Peringatan: pola candle adalah alat deskriptif; pasar bisa bergerak melawan formasi yang terlihat “sempurna”. Ini bukan saran investasi.
Satu candle = Open, High, Low, Close (OHLC)
Pada timeframe tertentu (misalnya satu jam), candle menjumlahkan perjalanan harga dalam periode itu:
- Open — harga pembukaan periode.
- High — titik tertinggi yang disentuh.
- Low — titik terendah.
- Close — harga penutupan periode.
Body candle menggambarkan jarak antara open dan close; shadow (ekor) menunjukkan ekstensi ke high/low. Candle hijau/bullish atau merah/bearish hanya konvensi warna — intinya siapa yang menang antara pembukaan dan penutupan periode.
Mini-skenario close vs wick: EUR/USD H4 buka di 1.0850, sempat naik ke 1.0890 (high), turun ke 1.0830 (low), close di 1.0840. Hasil: body bearish 10 pip (1.0850 → 1.0840), wick atas 40 pip, wick bawah 10 pip. Cerita: pembeli mendorong harga 40 pip, gagal menahan, dan penjual menutup di bawah open. Sinyal: upside rejection.
Take-away: close adalah verdict; wick adalah cerita perjalanan. Trader pro lebih percaya close daripada high/low intraperiod.
Checklist baca candle
- Open dan close: siapa menang (body bullish/bearish)?
- Wick atas/bawah: arah mana yang ditolak?
- Body besar atau kecil relatif terhadap candle sebelumnya?
- Posisi candle di struktur (di S/R, di tengah range, di luar zona)?
- Apakah next candle mengkonfirmasi cerita ini?
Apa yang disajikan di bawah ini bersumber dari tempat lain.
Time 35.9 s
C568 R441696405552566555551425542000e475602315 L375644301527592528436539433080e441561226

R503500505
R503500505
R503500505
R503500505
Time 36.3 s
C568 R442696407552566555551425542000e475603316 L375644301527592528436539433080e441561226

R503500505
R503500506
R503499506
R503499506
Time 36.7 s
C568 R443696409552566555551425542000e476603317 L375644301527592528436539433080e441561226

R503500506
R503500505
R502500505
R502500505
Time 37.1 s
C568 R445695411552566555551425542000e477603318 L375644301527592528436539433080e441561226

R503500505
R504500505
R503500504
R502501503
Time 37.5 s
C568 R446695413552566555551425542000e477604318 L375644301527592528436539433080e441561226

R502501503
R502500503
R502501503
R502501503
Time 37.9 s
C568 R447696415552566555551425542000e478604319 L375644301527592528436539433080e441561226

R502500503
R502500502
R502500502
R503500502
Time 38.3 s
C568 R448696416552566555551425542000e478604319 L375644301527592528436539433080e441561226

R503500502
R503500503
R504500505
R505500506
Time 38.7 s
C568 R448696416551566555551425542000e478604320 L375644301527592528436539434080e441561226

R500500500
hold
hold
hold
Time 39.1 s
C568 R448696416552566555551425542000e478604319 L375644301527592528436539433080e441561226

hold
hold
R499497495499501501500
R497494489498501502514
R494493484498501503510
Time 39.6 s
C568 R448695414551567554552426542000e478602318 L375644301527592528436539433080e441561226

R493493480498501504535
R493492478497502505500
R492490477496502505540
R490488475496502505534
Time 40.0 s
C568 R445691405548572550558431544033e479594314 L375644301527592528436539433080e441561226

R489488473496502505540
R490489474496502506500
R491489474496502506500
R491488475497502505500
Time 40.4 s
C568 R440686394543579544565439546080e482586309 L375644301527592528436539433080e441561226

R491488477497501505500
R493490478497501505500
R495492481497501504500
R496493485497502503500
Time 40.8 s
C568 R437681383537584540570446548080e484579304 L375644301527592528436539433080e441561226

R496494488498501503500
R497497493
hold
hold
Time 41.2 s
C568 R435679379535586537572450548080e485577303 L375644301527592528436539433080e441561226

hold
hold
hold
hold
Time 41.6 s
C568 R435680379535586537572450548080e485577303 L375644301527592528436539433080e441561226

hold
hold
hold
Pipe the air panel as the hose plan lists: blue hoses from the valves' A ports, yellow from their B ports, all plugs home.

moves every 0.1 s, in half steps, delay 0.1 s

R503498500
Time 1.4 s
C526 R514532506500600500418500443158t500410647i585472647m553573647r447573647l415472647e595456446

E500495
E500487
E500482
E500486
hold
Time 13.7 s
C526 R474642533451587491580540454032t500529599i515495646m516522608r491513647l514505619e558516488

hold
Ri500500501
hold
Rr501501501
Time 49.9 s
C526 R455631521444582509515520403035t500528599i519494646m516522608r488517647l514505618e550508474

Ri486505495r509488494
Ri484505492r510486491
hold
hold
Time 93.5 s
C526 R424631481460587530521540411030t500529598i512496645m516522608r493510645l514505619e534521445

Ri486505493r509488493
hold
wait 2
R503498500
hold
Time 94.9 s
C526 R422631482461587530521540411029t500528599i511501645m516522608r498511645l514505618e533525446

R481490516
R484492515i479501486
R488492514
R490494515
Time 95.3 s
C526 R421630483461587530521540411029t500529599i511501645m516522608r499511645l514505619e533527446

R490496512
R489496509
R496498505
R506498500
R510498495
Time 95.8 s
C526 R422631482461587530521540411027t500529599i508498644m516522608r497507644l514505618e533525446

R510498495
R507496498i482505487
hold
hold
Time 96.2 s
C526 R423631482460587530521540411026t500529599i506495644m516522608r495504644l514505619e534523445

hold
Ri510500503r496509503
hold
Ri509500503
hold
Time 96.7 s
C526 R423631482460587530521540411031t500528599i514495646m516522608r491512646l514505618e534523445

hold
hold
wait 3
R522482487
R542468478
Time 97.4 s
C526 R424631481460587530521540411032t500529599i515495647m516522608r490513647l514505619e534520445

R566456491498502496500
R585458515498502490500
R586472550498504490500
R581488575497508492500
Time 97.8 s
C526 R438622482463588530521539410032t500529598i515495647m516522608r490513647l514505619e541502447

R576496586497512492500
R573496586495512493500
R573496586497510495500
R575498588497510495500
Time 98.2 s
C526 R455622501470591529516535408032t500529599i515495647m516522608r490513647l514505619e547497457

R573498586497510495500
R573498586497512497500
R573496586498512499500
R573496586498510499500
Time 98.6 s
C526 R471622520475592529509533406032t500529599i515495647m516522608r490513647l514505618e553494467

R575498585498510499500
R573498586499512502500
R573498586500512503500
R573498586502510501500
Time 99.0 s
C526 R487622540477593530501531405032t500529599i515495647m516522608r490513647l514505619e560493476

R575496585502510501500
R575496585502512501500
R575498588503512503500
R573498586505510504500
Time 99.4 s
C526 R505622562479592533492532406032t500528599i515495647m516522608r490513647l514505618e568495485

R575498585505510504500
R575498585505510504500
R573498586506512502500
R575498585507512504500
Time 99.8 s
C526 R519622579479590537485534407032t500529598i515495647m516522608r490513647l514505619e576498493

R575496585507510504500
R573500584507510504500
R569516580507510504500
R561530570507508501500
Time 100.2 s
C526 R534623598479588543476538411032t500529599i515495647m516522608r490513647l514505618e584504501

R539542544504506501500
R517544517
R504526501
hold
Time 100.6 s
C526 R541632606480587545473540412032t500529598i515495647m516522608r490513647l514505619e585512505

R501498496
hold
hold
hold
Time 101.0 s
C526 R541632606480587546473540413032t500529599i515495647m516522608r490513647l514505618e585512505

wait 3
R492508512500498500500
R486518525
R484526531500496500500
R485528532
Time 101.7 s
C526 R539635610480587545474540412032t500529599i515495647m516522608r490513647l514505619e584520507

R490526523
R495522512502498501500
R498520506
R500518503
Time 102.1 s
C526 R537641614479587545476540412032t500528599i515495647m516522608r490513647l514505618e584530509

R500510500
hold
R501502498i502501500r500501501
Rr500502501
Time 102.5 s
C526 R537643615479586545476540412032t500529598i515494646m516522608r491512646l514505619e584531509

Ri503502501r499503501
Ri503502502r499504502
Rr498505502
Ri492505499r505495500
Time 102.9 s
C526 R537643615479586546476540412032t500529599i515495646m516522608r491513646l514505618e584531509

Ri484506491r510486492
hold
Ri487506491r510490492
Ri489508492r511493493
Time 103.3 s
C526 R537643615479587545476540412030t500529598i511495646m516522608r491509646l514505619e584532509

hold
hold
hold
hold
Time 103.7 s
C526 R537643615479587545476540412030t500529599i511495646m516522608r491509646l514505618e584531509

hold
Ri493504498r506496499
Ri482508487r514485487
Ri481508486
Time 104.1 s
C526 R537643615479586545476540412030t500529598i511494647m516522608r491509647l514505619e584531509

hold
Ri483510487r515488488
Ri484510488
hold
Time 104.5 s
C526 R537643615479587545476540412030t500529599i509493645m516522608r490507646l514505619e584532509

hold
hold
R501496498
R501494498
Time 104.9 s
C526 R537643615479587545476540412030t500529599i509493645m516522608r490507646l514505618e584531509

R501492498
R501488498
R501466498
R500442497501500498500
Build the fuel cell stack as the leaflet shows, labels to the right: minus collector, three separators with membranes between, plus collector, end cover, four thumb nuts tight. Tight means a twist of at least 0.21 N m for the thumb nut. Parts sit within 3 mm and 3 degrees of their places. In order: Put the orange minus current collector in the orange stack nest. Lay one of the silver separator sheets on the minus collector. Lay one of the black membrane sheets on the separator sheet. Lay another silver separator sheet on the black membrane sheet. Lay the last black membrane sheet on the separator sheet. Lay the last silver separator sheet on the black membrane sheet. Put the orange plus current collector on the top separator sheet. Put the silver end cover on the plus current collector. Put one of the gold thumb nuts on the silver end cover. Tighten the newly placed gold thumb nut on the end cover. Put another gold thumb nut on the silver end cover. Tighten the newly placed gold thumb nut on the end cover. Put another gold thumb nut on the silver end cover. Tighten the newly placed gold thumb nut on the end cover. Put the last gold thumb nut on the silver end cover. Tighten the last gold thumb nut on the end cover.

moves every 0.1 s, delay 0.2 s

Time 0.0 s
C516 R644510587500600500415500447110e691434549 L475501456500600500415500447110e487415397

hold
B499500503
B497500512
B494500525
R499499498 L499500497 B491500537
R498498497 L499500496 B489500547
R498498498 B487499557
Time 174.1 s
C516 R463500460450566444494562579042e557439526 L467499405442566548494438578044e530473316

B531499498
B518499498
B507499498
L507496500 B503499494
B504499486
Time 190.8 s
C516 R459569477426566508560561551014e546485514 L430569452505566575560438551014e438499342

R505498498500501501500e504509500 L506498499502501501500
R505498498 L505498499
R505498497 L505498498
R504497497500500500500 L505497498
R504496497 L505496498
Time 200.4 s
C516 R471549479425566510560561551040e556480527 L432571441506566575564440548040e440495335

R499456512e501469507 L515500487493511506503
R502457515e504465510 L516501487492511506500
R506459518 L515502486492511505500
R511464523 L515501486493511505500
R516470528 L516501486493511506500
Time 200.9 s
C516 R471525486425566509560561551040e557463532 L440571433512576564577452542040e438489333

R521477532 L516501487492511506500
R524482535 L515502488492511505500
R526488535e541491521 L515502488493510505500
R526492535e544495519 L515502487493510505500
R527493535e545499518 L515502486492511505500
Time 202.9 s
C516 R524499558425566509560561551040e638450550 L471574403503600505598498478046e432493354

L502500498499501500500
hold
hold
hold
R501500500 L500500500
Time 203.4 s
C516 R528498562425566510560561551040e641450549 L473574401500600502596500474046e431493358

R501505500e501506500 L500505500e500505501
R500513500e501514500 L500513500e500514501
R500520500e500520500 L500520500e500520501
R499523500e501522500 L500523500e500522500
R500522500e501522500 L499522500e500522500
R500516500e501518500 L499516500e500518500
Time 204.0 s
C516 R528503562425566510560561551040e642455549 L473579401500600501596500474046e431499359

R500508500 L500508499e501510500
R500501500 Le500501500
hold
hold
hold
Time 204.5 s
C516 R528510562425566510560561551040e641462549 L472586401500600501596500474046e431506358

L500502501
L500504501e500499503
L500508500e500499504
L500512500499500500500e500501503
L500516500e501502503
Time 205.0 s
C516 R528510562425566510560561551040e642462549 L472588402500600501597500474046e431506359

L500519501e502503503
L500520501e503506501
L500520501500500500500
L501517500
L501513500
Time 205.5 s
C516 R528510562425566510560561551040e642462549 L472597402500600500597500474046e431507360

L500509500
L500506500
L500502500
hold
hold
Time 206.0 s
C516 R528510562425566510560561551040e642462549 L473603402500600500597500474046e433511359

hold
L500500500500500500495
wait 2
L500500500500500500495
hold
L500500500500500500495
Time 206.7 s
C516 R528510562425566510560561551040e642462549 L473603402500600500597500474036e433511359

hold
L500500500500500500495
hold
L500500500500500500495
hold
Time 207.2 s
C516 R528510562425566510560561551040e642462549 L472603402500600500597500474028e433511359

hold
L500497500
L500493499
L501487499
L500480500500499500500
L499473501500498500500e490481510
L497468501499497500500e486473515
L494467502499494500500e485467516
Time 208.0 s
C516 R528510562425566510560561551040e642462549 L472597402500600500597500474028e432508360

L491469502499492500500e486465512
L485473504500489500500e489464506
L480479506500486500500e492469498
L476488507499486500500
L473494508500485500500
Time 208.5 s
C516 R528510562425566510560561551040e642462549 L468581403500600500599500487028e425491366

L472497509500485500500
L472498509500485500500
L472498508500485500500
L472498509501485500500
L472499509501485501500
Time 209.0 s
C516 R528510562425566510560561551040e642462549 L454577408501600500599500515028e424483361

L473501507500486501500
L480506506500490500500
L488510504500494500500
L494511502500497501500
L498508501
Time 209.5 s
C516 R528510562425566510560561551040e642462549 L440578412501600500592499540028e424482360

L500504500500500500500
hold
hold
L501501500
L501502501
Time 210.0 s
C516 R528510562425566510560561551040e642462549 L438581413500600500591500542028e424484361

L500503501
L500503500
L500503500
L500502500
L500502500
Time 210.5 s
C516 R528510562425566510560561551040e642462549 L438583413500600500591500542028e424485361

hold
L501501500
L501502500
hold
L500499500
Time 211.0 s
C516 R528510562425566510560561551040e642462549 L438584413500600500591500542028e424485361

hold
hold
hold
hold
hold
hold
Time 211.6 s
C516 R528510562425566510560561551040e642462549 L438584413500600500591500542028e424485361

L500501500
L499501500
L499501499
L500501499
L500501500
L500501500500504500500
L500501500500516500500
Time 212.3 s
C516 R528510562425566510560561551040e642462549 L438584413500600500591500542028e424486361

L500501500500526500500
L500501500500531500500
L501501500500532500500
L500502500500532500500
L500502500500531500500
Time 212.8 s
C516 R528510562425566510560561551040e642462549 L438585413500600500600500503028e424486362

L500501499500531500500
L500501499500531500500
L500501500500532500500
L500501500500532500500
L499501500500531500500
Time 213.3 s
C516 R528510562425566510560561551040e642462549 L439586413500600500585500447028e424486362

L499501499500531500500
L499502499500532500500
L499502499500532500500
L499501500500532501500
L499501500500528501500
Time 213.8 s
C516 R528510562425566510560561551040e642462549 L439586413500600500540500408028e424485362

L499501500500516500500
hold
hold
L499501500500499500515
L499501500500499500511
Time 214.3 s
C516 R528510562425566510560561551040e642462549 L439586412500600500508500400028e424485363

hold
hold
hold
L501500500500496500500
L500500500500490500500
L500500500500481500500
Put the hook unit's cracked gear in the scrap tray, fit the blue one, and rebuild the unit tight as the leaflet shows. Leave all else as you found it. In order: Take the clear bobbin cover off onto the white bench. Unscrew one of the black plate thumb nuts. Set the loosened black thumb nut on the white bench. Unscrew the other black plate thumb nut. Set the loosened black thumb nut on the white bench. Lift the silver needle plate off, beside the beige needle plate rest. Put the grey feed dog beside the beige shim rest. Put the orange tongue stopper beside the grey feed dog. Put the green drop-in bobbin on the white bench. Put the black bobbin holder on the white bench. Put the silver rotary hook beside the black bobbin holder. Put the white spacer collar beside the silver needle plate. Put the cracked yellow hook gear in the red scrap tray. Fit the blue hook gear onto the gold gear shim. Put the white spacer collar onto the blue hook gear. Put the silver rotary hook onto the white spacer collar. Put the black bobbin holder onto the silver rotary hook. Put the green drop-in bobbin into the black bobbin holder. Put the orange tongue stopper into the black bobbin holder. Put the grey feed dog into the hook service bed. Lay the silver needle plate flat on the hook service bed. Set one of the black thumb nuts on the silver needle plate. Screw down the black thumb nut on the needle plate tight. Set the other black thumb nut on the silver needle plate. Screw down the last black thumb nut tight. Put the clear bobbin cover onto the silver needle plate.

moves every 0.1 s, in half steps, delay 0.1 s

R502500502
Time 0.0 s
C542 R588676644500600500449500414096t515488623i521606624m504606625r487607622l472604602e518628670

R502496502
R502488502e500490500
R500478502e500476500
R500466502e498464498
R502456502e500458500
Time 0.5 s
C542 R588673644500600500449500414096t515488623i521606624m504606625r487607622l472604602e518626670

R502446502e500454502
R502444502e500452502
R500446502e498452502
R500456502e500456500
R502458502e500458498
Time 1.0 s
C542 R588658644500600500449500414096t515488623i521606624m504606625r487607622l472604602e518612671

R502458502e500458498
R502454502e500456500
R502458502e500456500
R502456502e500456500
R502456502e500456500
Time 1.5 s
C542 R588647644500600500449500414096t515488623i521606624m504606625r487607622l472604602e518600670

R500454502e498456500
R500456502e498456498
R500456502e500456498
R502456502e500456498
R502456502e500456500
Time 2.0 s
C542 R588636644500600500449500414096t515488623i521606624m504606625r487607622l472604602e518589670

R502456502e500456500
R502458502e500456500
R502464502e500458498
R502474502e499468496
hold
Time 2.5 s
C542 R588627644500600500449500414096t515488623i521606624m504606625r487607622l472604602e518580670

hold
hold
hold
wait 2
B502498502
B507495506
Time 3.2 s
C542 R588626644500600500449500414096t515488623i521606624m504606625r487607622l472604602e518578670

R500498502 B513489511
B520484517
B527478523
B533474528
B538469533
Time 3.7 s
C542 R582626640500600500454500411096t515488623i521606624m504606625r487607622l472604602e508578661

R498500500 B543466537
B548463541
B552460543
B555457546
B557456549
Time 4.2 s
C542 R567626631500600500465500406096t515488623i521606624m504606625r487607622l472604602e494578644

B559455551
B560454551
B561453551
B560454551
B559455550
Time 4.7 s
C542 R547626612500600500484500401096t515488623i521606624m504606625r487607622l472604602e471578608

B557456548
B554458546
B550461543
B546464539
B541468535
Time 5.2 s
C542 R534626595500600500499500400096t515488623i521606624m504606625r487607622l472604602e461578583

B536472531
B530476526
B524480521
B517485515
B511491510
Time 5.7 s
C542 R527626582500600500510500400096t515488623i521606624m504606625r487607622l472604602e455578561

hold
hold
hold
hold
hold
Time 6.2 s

Line chart — kapan berguna?
Chart garis biasanya menghubungkan harga close berurutan sehingga terlihat “lebih halus”. Cocok untuk melihat arah besar tanpa noise intra-candle, tetapi menyembunyikan informasi high/low dan struktur penolakan di dalam bar.
Timeframe: harian, jam, 15 menit — panduan praktis forex
Di forex, timeframe rendah bukan “lebih akurat” — hanya resolusi berbeda pada data yang sama:
- Harian (1D) — konteks struktur mingguan/bulanan, level besar, dan bias makro singkat.
- Per jam (1H) — titik masuk yang lebih halus sambil tetap melihat beberapa hari ke belakang dengan nyaman.
- 15 menit (M15) — sering dipakai trader intraday untuk penyempurnaan eksekusi; membutuhkan disiplin biaya (spread vs jarak target).
Pola umum: tentukan skenario di timeframe lebih tinggi, lalu cari konfirmasi di timeframe lebih rendah — bukan sebaliknya.
Take-away: TF besar = peta, TF kecil = jalan. Jangan trade tanpa peta.
Lanjutkan ke materi pola candle di Materi: Candlestick.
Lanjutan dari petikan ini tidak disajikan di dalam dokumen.